At STAT’s 2026 Breakthrough Summit East, Amneal’s Chirag Patel highlighted vulnerabilities in the U.S. antibiotic supply chain and warned that limited domestic production poses risks to national health security. He also pointed to slow biosimilar adoption as a key barrier to expanding access and reducing costs, calling for greater coordination across policy, payers, and industry.
The following transcript has been lightly edited for content and clarity.
Chirag Patel: Good afternoon. My name is Chirag Patel, co-founder and Co-CEO of Amneal Pharmaceuticals. We’re a leading affordable medicines company in the United States. We fill about 175 million prescriptions per year — about one out of five — and still make half of our products in the United States.
And how do we define affordable medicines? Three categories. One is generics, which are, as you know, a huge success story. Over the last 20 years, our industry has saved $4.5 trillion, $430 billion just last year. It’s a huge success story.
And I’m going to cover two topics today. So we have achieved affordability in generics, then hospital injectables. And then we have biosimilars, which is a huge opportunity, mainly for the patient to get more access to the medicine.
Let’s talk about essential medicines. As you know, in America, we led antibiotics production since the 1940s, 50s, 60s, 70s, 80s. In 1990, last 30 years, all the productions have moved out. So today we have 1% of fermentation capacity in the United States. 1%, only 1%.
Fermentation is required to make key starting material.
You make key starting material, then you make the intermediates — the 6-APA, 7-ACA — that make all the penicillins and cephalosporins. As a country, we make near nothing in the U.S.
“I understand cost plays a key role, but as our country, we cannot afford to not have antibiotics fermentation capacity in the United States. It creates uncertainty in national health security.”
80% is coming from China.
And yes, antibiotic supply is available today, everything works normally, but what if it isn’t? A public-private partnership would be required to help antibiotics capabilities back to the U.S.
Also, we’re working on a legislative front for CMS to require — just like controlled substances — that you must buy U.S.-made antibiotics for the plans, which would then create a nice 50% market formation in the United States, from key antibiotic starting material, intermediates, active pharmaceutical ingredient (API), and finish dose.
We would, as a nation, breathe really well knowing that we have the domestic antibiotics capacity.
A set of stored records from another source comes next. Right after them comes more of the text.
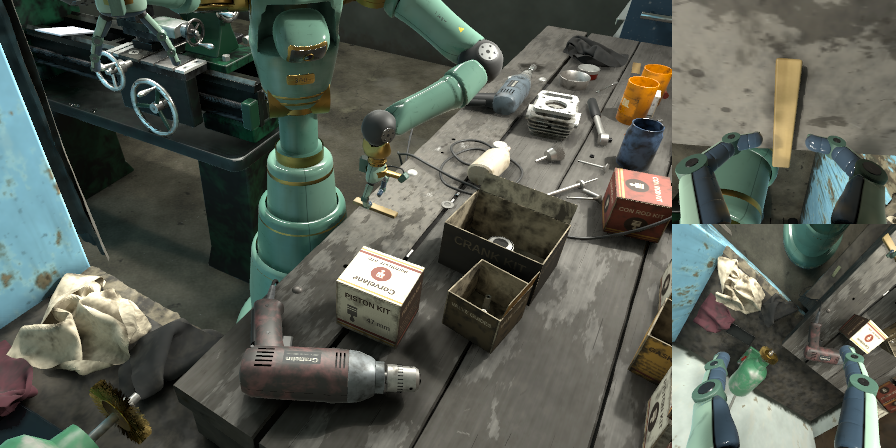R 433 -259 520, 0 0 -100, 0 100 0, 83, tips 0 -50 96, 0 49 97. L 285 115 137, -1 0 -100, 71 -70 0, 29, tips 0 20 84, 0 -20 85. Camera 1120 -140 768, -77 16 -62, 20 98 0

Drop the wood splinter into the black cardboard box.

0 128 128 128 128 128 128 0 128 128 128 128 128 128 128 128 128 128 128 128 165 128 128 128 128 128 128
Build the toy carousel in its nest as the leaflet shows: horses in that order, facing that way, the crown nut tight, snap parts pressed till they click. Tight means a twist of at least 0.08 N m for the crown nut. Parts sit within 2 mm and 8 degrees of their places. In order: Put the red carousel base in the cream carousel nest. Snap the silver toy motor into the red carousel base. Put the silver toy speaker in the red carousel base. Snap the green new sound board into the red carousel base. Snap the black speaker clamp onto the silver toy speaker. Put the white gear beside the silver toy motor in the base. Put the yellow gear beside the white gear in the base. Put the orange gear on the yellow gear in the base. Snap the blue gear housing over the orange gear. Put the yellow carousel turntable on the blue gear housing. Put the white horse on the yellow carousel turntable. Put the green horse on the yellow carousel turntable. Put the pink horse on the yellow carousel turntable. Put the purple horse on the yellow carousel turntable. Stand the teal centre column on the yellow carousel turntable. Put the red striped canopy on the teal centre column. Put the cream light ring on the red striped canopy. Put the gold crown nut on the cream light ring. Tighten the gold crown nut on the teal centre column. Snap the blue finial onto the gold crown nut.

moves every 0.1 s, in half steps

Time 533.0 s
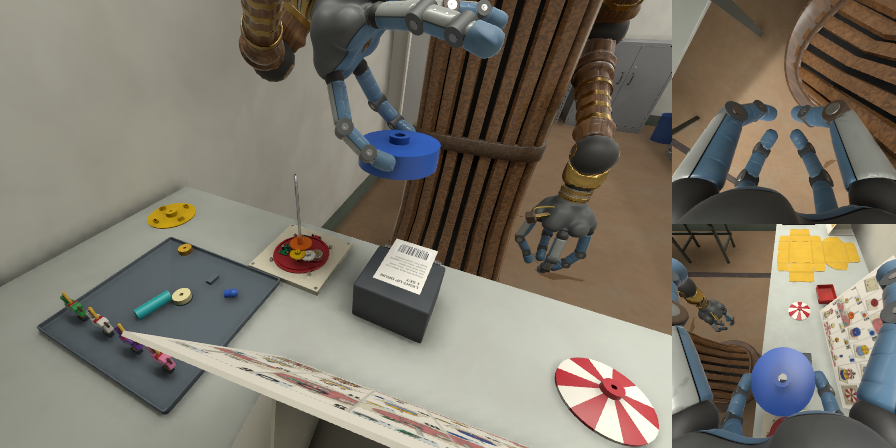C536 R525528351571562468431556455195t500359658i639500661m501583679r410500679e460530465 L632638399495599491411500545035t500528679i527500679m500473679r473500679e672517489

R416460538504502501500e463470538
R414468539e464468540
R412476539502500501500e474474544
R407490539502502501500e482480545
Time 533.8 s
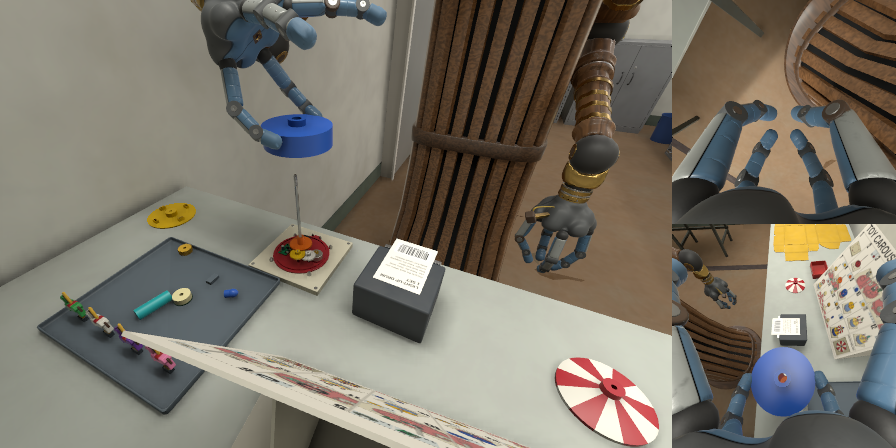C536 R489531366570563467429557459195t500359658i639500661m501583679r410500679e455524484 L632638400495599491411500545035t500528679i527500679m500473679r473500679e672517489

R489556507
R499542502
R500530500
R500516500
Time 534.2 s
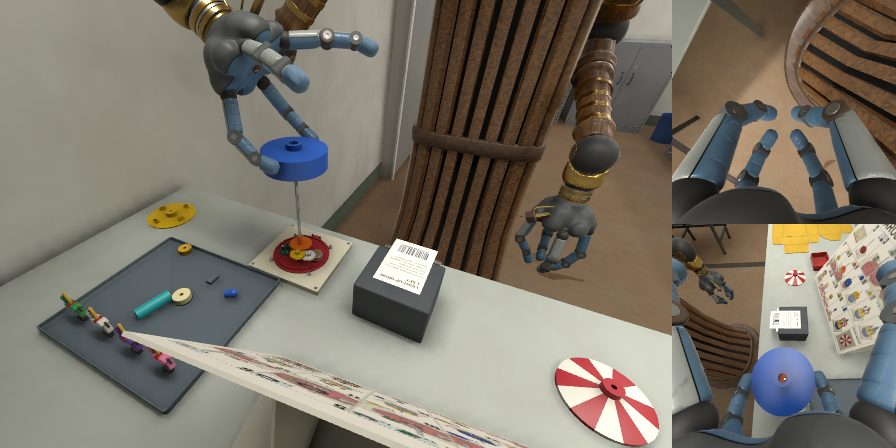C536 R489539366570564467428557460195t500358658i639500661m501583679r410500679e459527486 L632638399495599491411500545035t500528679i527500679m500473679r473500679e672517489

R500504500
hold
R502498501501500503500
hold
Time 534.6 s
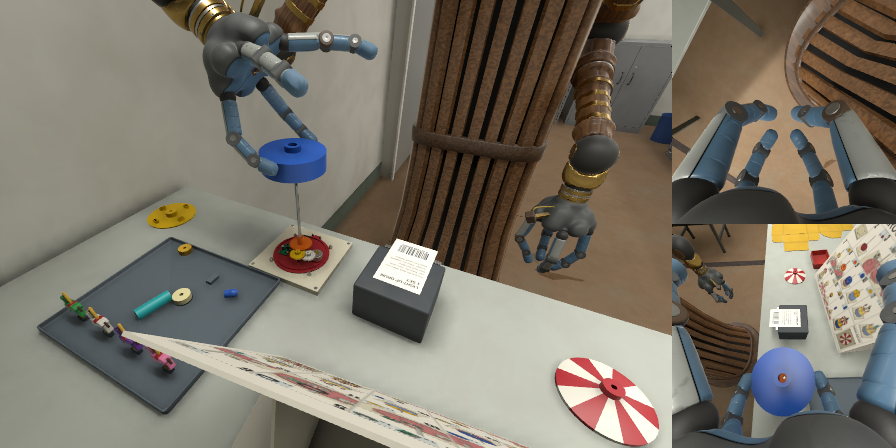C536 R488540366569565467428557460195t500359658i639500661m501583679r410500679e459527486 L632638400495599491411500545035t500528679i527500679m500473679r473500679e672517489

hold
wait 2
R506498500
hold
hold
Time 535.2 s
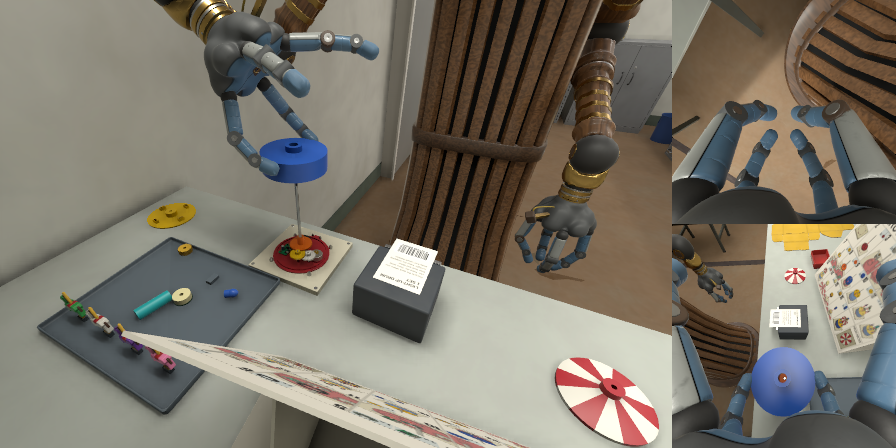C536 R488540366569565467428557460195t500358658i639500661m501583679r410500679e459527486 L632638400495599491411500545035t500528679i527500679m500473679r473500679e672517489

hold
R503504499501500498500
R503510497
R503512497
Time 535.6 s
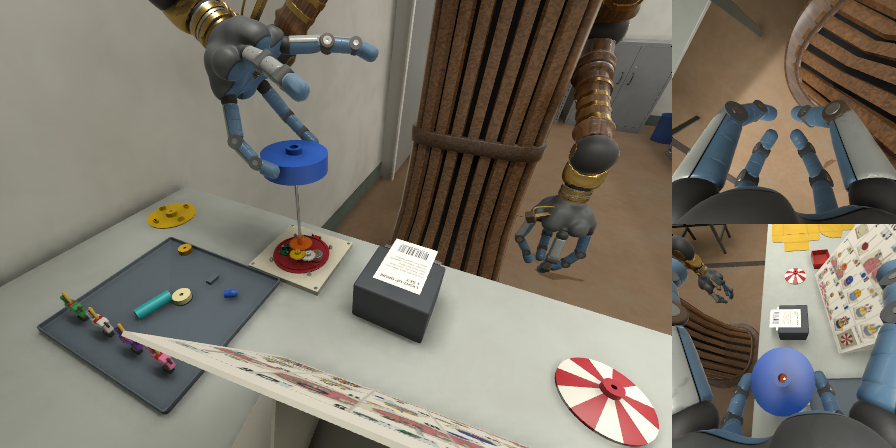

And we are keeping the global capacity intact as well. It’s a global supply chain resiliency. We’re working on it.
And the second topic is biosimilars. So the generics have been a huge success. 90% of all generics, when we launch, 90% adoption on average. And cost is so affordable: $5 copay, $10 copay, and 90% of prescriptions are filled using generics drugs. We have done a great job as industry.
Biosimilars, that’s not the story yet. We have to work together as industry with payers, providers, the manufacturers. And I want to thank the FDA for streamlining the processes. Now, the entire regulatory process, which used to take seven years, now it’s four to five years, used to cost $150 to $200 million each product. Now it’s $50 to $70 million. So you’ll see more manufacturers that will be entering.
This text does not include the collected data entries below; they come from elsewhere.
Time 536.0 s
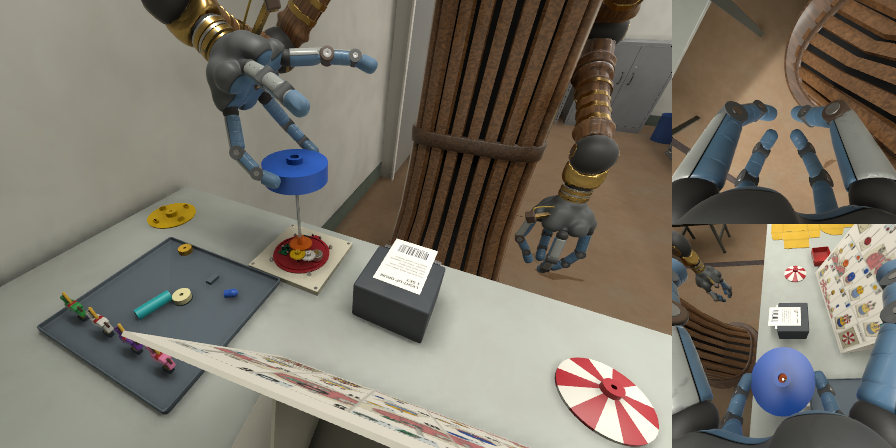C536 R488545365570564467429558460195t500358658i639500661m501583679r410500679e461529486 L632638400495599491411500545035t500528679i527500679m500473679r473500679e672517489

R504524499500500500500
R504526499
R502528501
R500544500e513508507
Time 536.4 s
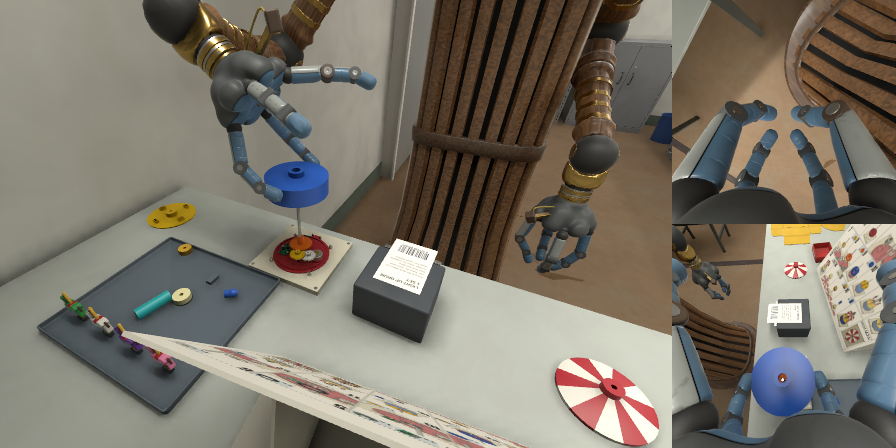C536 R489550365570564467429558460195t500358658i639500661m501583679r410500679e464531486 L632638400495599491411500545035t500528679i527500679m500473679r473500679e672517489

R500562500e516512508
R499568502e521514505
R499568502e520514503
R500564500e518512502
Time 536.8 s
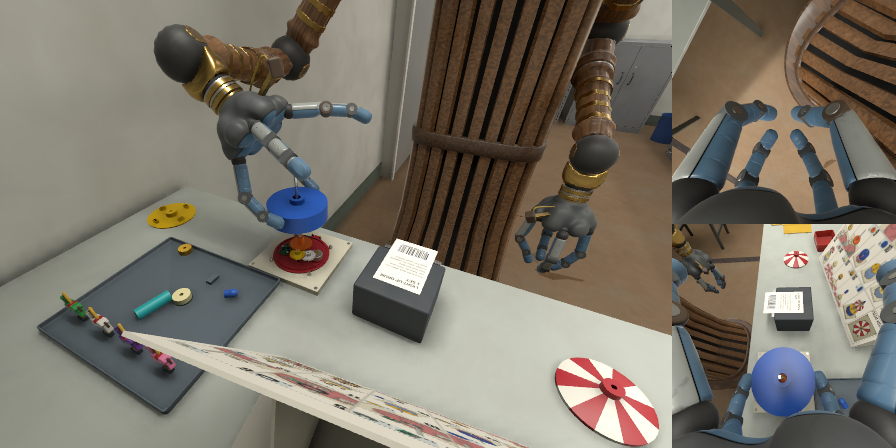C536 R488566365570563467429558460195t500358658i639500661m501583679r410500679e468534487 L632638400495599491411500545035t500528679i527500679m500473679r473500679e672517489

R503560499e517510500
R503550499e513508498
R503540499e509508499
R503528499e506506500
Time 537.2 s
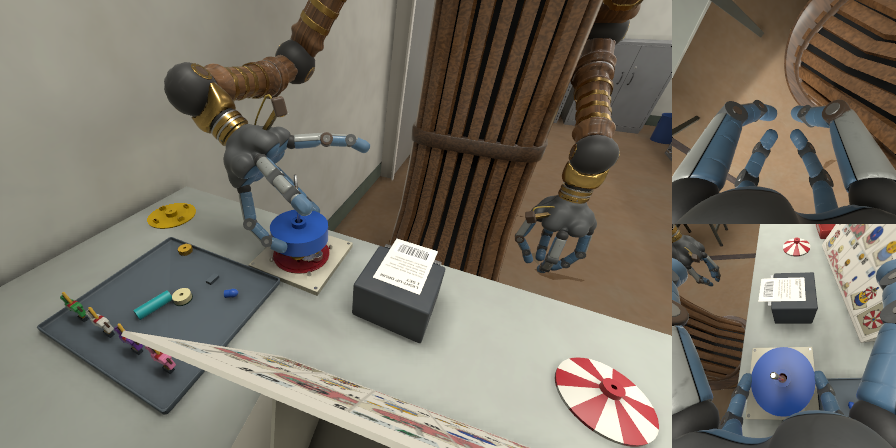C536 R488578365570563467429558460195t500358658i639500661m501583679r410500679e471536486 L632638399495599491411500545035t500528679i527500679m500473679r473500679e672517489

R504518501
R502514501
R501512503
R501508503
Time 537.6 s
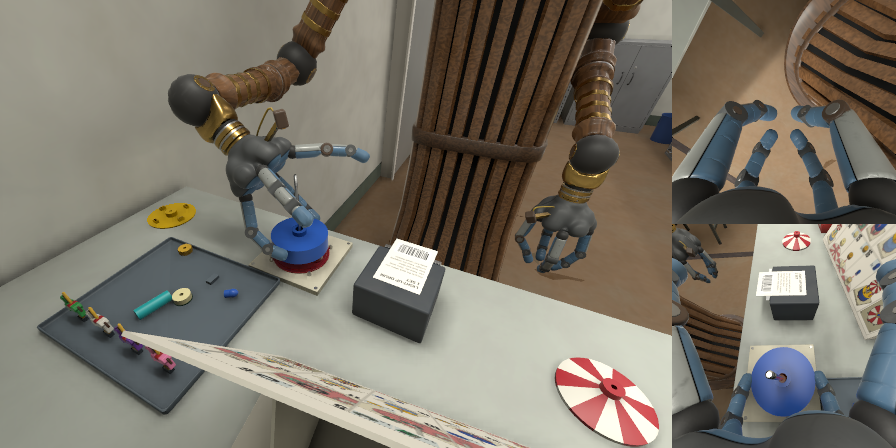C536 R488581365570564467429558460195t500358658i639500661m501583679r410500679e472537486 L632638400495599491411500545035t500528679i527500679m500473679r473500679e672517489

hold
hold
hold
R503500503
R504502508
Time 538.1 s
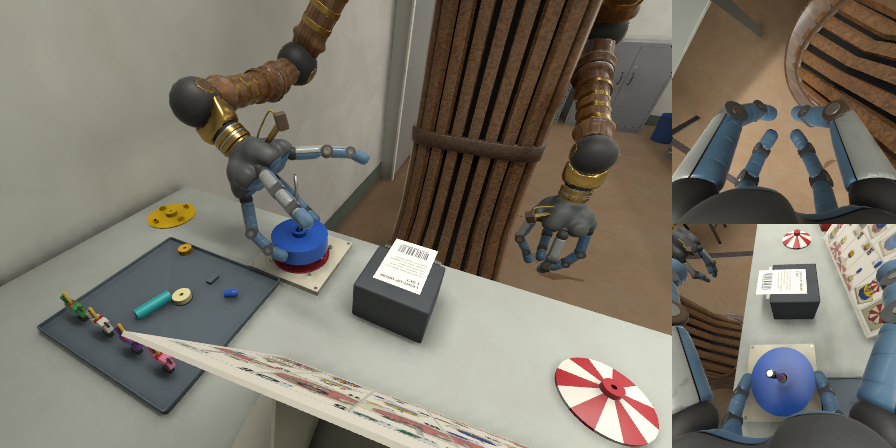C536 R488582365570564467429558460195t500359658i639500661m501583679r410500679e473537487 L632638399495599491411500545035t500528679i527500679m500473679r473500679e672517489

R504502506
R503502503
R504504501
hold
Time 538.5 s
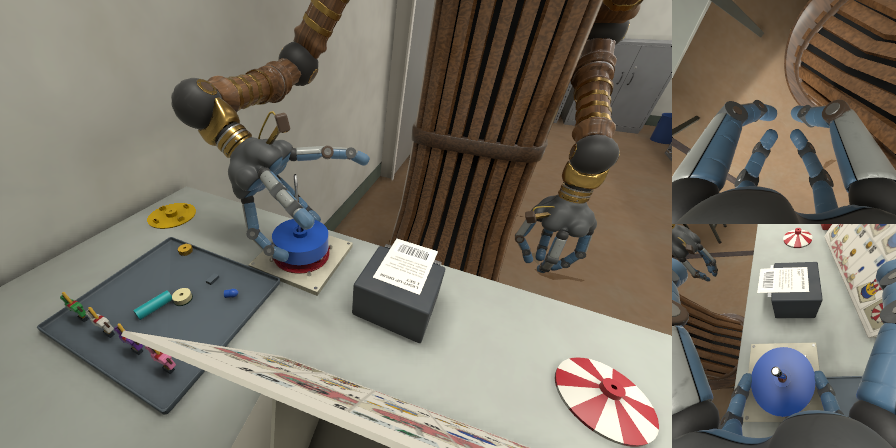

The problem is you saw what happened with Humira. Now there are 118 biosimilar candidates. Only 10% are actively being worked on because biosimilars are treated as quasi-brand. You need to get coverage. We do not need to get any insurance coverage for generics products. We do not need to wait on the generic side to get the reimbursement code for six to nine months — it’s immediately given and insurance covers it.
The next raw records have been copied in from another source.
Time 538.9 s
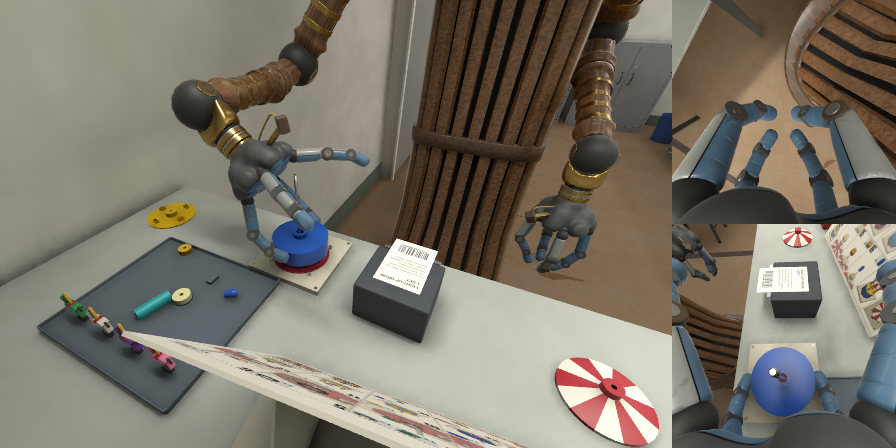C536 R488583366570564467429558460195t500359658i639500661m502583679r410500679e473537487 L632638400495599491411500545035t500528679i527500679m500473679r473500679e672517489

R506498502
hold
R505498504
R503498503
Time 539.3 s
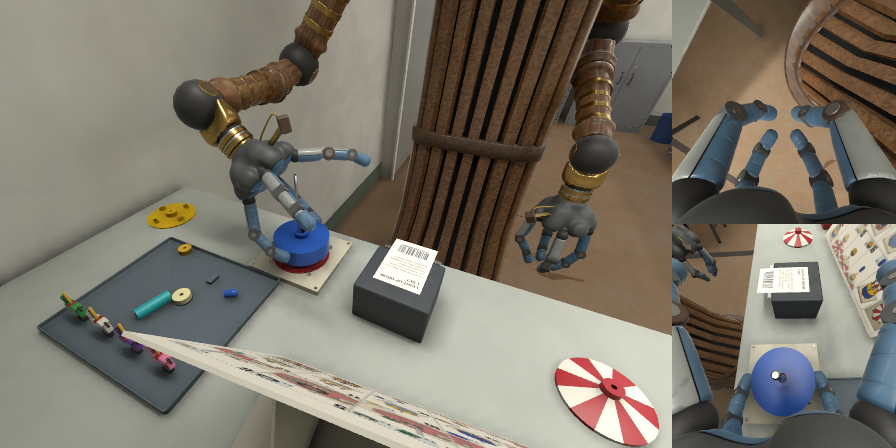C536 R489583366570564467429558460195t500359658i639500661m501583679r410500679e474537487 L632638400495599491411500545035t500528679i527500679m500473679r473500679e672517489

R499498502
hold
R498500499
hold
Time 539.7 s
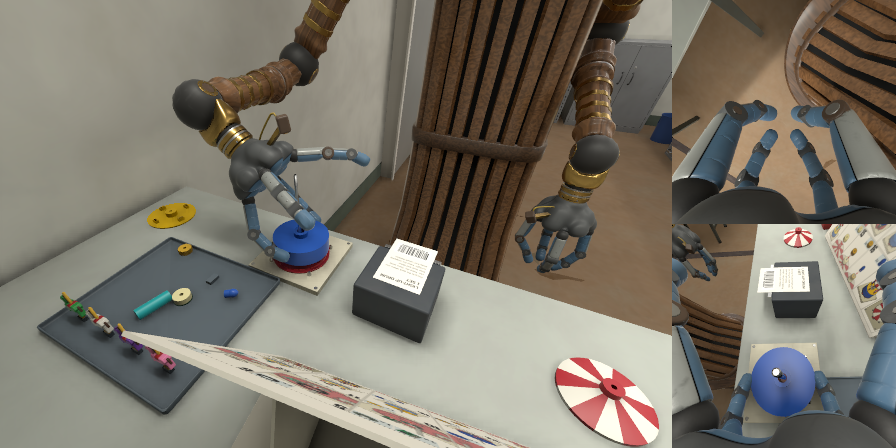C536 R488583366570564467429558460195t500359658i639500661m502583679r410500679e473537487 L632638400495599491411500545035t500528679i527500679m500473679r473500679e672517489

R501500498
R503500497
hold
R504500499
Biosimilars should be covered as a preferred formulary on the insurance, just like generics. Then you’ll see the adoption right away. Everybody’s working on it. I’m very hopeful that sanity will prevail over two, three years.
It’s been 12 years of biosimilars since Congress passed the legislation. Even if you recall, the generics drugs took almost 15 years before the adoption was almost to 70, 80 to 90%. You’ll see that in biosimilars.
But we need all the industry players on board. And it’ll create a tremendous access. And savings — we would have another $100 billion or $150 billion a year savings.
But more importantly, did you know that 50% of cancer patients declare personal bankruptcies* and they don’t finish their treatment? Many of their immunology drugs are biologics — and more and more biologics will be there and peptides will be there.
I urge that we work together to have CMS issue the reimbursement code immediately. We don’t need to pay insurance companies rebates for biosimilars — that’s not the purpose of biosimilars. Just like we don’t pay any rebates for generics. And we need their adoption by the providers immediately as well.
Thank you very much.
*Editor’s note: In population-based studies, about 1.7% of cancer patients file for bankruptcy within five years of diagnosis, though financial hardship is more common.